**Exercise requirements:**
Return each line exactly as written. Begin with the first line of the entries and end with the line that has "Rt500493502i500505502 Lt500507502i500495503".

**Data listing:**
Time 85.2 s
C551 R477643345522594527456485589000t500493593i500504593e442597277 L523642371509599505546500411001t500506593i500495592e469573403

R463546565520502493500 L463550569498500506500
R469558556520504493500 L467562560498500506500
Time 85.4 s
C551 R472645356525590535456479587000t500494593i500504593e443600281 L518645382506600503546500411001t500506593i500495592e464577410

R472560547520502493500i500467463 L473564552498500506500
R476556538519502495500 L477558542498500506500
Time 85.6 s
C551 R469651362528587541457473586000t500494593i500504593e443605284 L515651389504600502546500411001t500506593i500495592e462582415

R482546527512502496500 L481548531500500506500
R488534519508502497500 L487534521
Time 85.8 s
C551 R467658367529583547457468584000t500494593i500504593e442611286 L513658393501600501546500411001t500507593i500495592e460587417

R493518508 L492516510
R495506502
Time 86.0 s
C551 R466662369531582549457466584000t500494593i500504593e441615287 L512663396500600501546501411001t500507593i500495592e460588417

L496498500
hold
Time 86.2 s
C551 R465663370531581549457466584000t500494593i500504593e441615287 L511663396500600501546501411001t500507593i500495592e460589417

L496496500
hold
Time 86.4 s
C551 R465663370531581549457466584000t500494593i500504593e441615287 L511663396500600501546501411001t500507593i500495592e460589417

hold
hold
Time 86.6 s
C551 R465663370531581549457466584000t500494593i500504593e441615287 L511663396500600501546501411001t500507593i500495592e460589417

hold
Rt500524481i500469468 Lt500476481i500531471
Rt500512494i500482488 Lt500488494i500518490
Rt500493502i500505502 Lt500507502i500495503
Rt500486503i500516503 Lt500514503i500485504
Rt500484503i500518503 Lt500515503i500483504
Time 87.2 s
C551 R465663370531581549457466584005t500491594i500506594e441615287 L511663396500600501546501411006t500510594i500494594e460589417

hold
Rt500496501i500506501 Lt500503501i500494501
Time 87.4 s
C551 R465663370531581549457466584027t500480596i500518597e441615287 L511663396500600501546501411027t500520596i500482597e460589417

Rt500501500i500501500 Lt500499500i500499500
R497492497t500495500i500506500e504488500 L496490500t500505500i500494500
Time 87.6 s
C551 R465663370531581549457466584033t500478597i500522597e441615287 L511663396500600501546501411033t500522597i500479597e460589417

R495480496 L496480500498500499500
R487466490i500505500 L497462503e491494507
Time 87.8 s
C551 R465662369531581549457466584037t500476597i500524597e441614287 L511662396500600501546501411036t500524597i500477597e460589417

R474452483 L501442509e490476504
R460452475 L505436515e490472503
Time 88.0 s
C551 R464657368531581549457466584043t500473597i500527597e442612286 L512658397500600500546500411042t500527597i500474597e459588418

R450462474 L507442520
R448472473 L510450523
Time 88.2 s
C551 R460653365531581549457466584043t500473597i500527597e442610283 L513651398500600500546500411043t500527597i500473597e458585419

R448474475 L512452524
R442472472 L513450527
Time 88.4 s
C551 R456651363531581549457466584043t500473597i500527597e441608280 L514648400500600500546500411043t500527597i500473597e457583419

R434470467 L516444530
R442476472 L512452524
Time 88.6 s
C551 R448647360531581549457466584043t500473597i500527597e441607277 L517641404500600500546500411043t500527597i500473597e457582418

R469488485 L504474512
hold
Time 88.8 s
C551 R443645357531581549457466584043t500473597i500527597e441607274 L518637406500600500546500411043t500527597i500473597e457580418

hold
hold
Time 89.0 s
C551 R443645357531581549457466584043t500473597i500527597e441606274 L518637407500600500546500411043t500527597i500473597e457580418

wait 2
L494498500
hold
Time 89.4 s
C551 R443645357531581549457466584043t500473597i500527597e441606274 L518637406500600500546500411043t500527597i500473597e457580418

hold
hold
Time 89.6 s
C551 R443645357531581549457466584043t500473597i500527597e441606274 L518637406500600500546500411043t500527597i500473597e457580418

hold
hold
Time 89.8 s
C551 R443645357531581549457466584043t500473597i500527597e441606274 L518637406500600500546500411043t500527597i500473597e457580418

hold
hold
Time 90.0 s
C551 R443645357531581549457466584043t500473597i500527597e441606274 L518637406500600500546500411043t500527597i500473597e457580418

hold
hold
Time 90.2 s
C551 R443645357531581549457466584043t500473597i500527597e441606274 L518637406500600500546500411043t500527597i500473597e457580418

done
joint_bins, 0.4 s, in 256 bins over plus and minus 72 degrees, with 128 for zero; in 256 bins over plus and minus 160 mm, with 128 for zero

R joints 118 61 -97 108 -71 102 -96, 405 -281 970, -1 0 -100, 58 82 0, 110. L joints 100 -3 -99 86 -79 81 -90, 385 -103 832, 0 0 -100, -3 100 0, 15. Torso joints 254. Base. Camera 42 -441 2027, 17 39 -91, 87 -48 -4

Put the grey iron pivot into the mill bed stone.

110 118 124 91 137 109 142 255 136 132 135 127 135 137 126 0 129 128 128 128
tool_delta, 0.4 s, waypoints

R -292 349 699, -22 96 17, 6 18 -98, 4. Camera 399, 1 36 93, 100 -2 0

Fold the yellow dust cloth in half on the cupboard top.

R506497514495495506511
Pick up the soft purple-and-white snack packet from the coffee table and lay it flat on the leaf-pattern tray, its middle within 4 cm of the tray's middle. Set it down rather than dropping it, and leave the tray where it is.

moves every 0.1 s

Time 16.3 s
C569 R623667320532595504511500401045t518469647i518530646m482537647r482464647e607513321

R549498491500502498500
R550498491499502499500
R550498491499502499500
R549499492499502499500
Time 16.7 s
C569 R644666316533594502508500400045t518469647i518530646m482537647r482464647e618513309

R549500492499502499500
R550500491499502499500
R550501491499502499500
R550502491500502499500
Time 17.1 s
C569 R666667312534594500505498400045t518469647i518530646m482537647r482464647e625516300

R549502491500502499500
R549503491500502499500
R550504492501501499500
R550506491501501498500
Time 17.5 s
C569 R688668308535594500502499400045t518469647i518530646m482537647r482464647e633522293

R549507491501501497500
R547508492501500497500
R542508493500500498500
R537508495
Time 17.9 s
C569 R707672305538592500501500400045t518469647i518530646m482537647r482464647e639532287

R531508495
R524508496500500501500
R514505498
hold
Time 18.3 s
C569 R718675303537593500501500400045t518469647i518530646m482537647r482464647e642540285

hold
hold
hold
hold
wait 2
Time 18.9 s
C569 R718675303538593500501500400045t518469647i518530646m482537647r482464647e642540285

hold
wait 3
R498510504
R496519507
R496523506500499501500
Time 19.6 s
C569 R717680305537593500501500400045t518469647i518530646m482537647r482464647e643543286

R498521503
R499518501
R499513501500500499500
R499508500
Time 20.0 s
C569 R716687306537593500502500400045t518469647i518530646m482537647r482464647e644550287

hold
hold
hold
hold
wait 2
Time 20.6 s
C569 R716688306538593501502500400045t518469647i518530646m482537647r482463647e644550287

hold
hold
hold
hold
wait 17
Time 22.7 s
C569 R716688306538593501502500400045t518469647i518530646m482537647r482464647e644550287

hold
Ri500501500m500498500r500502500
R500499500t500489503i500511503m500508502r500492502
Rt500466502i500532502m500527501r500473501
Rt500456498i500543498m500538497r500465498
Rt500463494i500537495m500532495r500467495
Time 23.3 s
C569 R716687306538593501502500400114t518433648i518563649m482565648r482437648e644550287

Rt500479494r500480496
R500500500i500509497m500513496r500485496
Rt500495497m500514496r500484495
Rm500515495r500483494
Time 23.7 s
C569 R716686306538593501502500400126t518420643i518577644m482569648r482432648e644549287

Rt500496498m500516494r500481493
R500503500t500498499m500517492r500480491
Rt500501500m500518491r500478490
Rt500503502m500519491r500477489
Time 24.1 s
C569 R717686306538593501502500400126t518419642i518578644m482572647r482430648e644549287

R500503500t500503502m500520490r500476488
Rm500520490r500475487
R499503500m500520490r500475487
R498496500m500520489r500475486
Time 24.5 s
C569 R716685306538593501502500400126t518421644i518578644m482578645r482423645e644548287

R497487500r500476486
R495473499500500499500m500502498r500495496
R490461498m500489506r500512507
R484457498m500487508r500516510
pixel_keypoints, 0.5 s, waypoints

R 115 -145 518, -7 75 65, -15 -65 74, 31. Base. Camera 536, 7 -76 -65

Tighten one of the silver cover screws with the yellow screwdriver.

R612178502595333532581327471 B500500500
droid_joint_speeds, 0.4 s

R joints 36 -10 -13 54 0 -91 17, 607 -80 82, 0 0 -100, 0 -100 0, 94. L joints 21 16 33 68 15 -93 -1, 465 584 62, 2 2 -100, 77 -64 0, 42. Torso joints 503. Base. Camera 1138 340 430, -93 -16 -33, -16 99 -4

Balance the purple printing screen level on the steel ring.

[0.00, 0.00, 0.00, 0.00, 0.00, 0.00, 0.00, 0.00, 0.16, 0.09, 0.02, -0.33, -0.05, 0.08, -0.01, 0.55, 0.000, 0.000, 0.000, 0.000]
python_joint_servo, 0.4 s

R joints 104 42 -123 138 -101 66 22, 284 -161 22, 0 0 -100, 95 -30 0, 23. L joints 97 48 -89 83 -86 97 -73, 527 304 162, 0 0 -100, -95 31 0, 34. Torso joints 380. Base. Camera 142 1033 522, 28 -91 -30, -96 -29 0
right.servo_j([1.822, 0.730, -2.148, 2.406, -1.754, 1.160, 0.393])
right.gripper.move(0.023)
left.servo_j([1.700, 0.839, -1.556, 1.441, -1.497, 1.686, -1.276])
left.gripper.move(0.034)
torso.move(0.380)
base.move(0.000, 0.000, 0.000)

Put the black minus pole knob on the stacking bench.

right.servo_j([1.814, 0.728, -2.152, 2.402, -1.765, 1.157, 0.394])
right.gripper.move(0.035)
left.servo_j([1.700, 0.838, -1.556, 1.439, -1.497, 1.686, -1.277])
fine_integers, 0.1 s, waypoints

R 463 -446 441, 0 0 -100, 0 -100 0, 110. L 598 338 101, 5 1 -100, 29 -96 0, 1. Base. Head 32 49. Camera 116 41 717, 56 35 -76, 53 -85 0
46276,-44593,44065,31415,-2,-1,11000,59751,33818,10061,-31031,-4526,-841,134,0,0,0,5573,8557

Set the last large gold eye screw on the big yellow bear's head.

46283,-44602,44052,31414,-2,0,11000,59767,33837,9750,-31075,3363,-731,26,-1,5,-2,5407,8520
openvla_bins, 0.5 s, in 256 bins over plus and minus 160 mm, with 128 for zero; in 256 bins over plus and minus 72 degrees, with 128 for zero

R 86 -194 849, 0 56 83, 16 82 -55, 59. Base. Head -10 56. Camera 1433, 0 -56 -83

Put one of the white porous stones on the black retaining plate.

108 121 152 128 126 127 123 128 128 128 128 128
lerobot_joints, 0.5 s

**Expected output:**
Time 85.2 s
C551 R477643345522594527456485589000t500493593i500504593e442597277 L523642371509599505546500411001t500506593i500495592e469573403

R463546565520502493500 L463550569498500506500
R469558556520504493500 L467562560498500506500
Time 85.4 s
C551 R472645356525590535456479587000t500494593i500504593e443600281 L518645382506600503546500411001t500506593i500495592e464577410

R472560547520502493500i500467463 L473564552498500506500
R476556538519502495500 L477558542498500506500
Time 85.6 s
C551 R469651362528587541457473586000t500494593i500504593e443605284 L515651389504600502546500411001t500506593i500495592e462582415

R482546527512502496500 L481548531500500506500
R488534519508502497500 L487534521
Time 85.8 s
C551 R467658367529583547457468584000t500494593i500504593e442611286 L513658393501600501546500411001t500507593i500495592e460587417

R493518508 L492516510
R495506502
Time 86.0 s
C551 R466662369531582549457466584000t500494593i500504593e441615287 L512663396500600501546501411001t500507593i500495592e460588417

L496498500
hold
Time 86.2 s
C551 R465663370531581549457466584000t500494593i500504593e441615287 L511663396500600501546501411001t500507593i500495592e460589417

L496496500
hold
Time 86.4 s
C551 R465663370531581549457466584000t500494593i500504593e441615287 L511663396500600501546501411001t500507593i500495592e460589417

hold
hold
Time 86.6 s
C551 R465663370531581549457466584000t500494593i500504593e441615287 L511663396500600501546501411001t500507593i500495592e460589417

hold
Rt500524481i500469468 Lt500476481i500531471
Rt500512494i500482488 Lt500488494i500518490
Rt500493502i500505502 Lt500507502i500495503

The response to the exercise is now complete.